Research project and scientific committee
The words of Scripture are spirit and life (Jn 6,63), the knowledge that flows from Scripture is “the Spirit’s teaching” (en didaktois pneumatos), it is knowledge by revelation (Mt 11,25–27) and is the fruit of spiritual interpretation. Scripture itself refers the reader to the Holy Spirit as its proper hermeneutical principle. “It is in [Scripture] that the Spirit is understood,” writes Maximus the Confessor; Scripture is the principle of transfiguration, of divinization (On theology, I.97). “It is the oil of the divine Spirit, which anoints the soul and renders it soft and humble” (Nicetas Stethatos, Physical chapters, 90).
We can, then, understand the other great hermeneutical principle of the fathers, for whom Scripture is “the interpreter of itself” (Gregory the Great), a principle that remains constant in the whole of tradition. “Whoever seeks the end of Scripture has for his teacher, as the great Basil and Saint John Chrysostom say, Scripture itself” (Pete Damascene). As a monk of the West who had drunk of the Eastern founts, William of Saint-Thierry (ca. 1075–1148), writes, “it is necessary to read the Scriptures with the same Spirit with which they were written and it is also necessary to understand them with the same Spirit” (Epistola ad fratres de Monte Dei, I.10.31).

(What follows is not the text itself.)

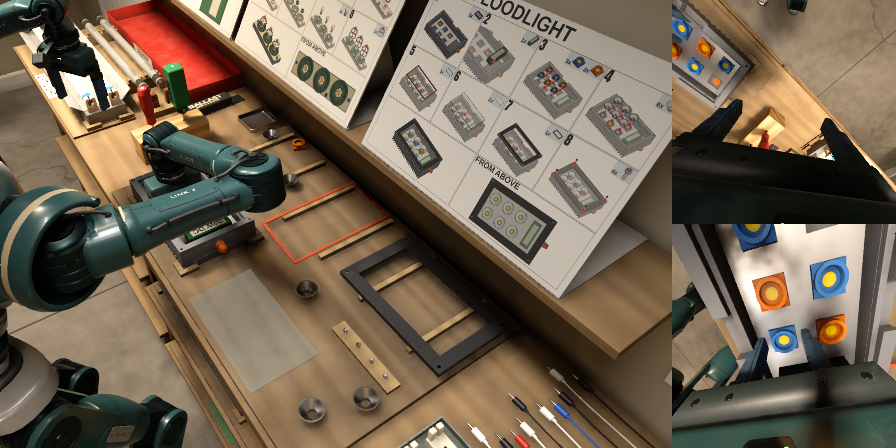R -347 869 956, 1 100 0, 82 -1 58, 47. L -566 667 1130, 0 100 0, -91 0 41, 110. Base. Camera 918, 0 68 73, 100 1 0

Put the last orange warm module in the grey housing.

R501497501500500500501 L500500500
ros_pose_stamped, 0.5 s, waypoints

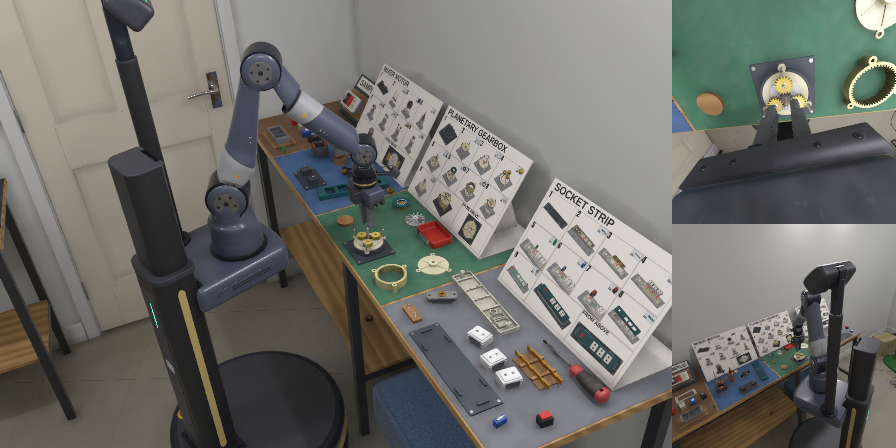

The gift of the Spirit confers on the disciples understanding of the words of Scripture and of Jesus himself: the Comforter, the Holy Spirit whom the Father will send in my name, he will teach you every thing and will remind you of all that I have told you (Jn 14,26). At the other extreme of tradition, the Russian bishop Mixail (Gribanovskij, †1898), in commenting on this verse of the fourth Gospel, writes: “The events narrated by the Gospels are transmitted to the reader’s spirit in a living manner, that is, by the same Holy Spirit. Thus we can understand the Gospel’s living divine action on the souls of those who read. In the Gospel accounts there lives the same divine force of the Holy Spirit who presided over the events of the Lord’s early life: in them there speaks a creative power that saves us” (Nad Evangeliem, 116).